2 - As autoridades referidas no número anterior são competentes para ordenar a detenção nos termos do artigo 257.º do Código de Processo Penal.
3 - Os funcionários mencionados no n.º 1, bem como o pessoal de investigação, podem ordenar a identificação de qualquer pessoa, nos termos do artigo 250.º do Código de Processo Penal.
Artigo 11.º
Livre trânsito
1 - Aos funcionários mencionados nos n.os 1 e 3 do artigo 10.º, desde que devidamente identificados e em missão de serviço, é facultada a entrada livre nos estabelecimentos e locais a que se refere o n.º 1 do artigo 3.º e naqueles onde realizem acções de prevenção criminal.
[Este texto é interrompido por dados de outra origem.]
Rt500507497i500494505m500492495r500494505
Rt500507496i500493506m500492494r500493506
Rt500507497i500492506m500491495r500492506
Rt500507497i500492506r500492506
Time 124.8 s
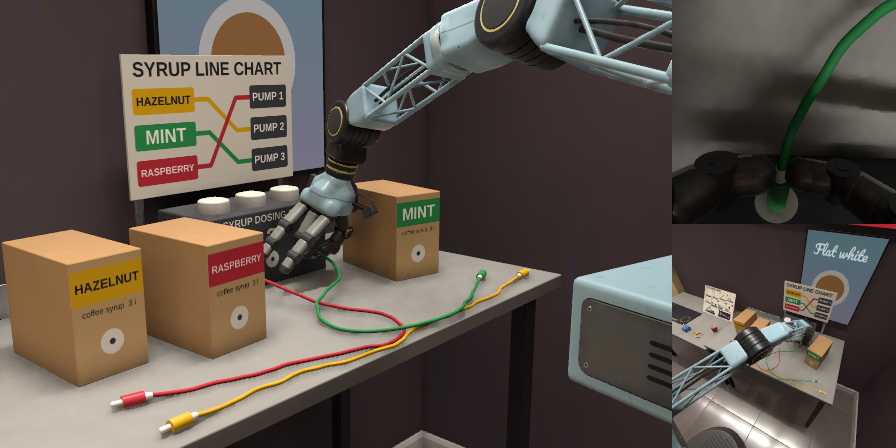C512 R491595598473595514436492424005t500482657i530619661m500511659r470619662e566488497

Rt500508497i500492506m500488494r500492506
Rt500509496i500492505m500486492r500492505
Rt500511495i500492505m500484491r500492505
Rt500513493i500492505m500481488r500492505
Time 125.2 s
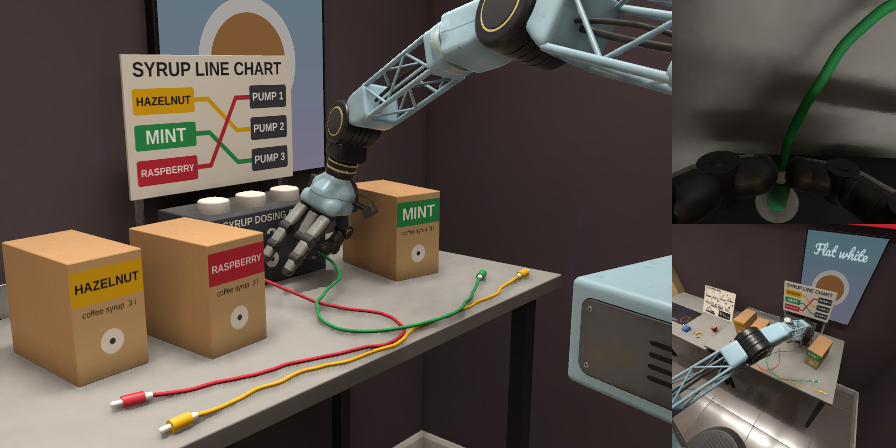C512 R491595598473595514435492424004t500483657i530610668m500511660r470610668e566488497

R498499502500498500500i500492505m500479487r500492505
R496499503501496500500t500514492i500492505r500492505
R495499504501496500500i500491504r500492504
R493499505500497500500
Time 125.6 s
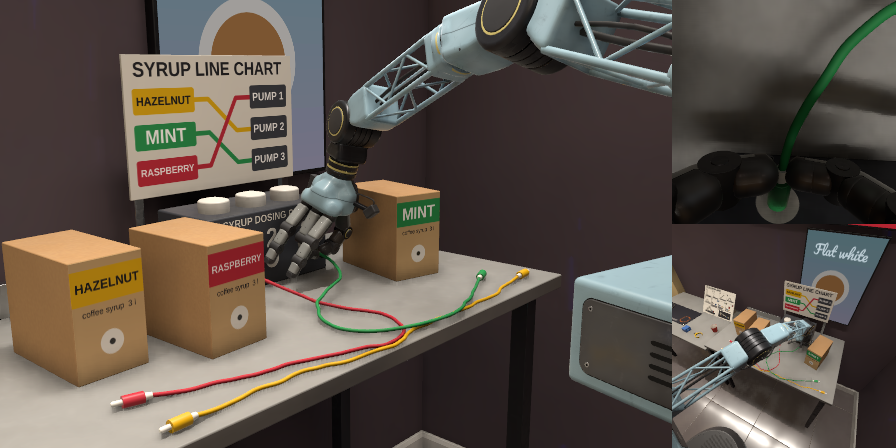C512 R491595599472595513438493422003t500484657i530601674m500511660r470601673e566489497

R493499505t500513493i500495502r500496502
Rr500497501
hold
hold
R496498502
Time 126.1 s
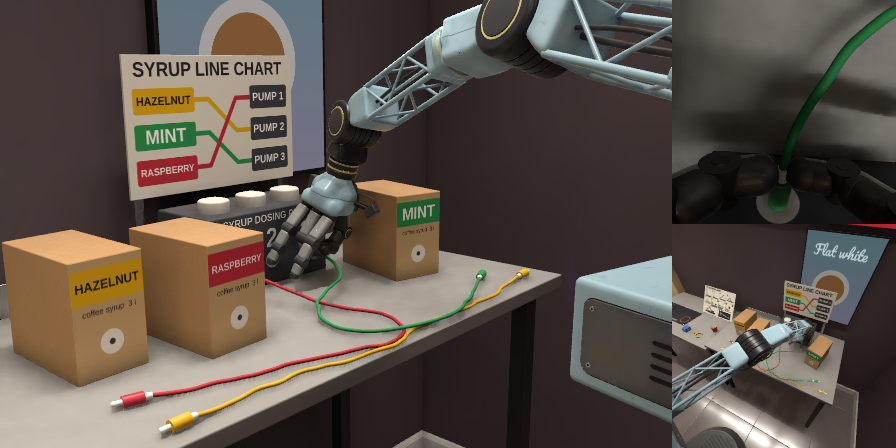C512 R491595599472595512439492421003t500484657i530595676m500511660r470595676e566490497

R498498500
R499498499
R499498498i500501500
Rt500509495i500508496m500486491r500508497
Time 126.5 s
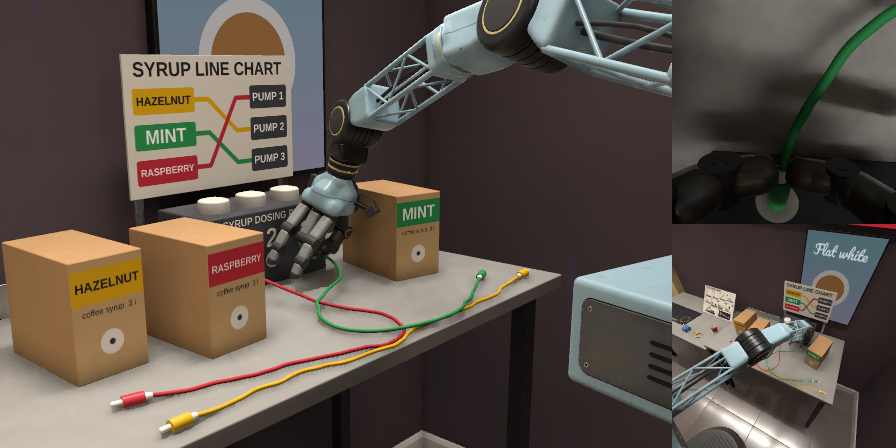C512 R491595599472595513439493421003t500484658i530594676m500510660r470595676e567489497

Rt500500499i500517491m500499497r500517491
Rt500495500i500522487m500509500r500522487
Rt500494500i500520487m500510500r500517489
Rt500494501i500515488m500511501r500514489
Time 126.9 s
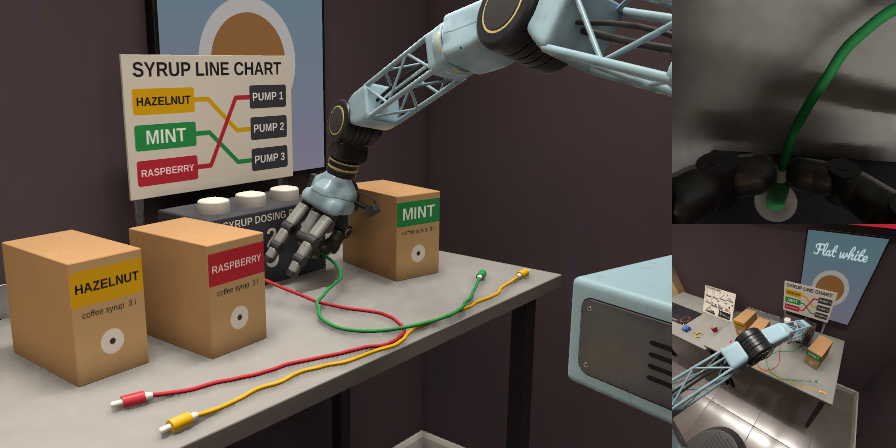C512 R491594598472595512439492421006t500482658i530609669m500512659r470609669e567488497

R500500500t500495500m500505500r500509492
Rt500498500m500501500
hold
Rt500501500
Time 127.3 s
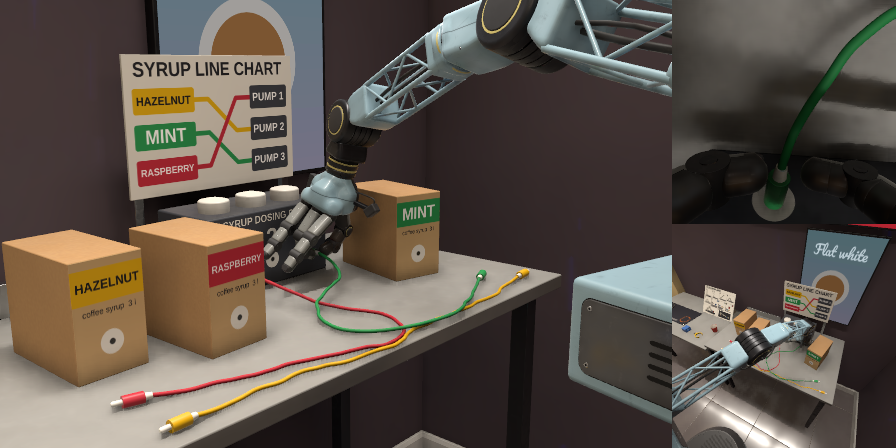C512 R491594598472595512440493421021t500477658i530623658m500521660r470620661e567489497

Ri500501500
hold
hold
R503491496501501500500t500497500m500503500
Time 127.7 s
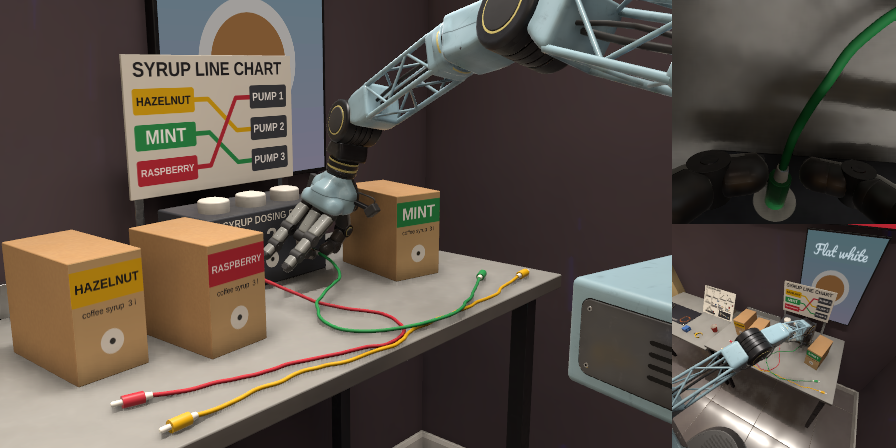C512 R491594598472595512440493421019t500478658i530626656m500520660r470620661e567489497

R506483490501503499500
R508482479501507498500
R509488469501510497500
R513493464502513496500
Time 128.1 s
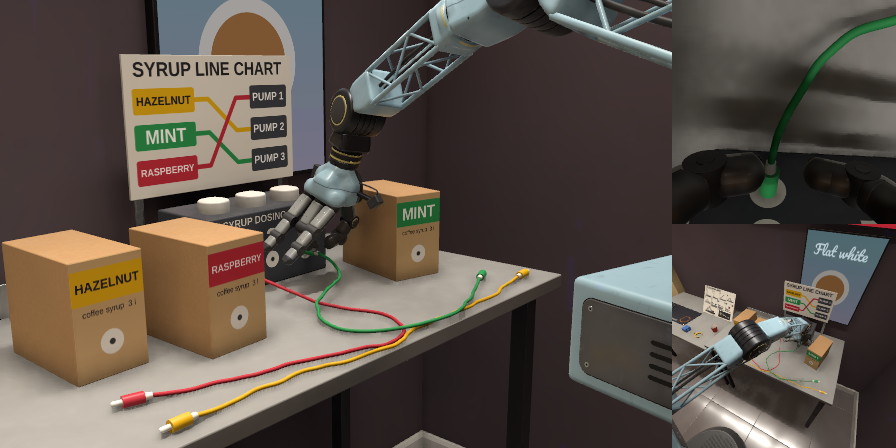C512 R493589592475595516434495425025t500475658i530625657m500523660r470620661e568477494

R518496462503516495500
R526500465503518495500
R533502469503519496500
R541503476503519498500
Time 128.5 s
2 - Para a realização de diligências de investigação ou de coadjuvação judiciária, os funcionários mencionados no número anterior, bem como o director do Laboratório de Polícia Científica, e o pessoal de coadjuvação judiciária, de criminalística, de perícia médico-psicológica, de perícia financeiro-contabilística, de identificação judiciária de telecomunicações e de segurança, podem entrar, desde que devidamente identificados e em missão de serviço, em quaisquer repartições ou serviços públicos, empresas comerciais e industriais, escritórios e outras instalações.
3 - O director-geral, quando as circunstâncias e o tipo de funções o justifiquem, pode emitir, fora dos casos previstos nos números anteriores, credenciais que servem de livre trânsito nos locais e durante o período que nelas sejam fixados.
4 - ...
5 - ...
Artigo 14.º
Segredo de justiça
1 - As acções de investigação criminal e de coadjuvação das autoridades judiciárias estão sujeitas a segredo de justiça, nos termos da lei de processo.
2 - ...
Art. 2.º O presente diploma entra em vigor simultaneamente com o Código de Processo Penal.
Visto e aprovado em Conselho de Ministros de 25 de Novembro de 1987. - Aníbal António Cavaco Silva - Joaquim Fernando Nogueira.
Promulgado em 22 de Dezembro de 1987.
Publique-se.
O Presidente da República, MÁRIO SOARES.
Referendado em 23 de Dezembro de 1987.
O Primeiro-Ministro, Aníbal António Cavaco Silva.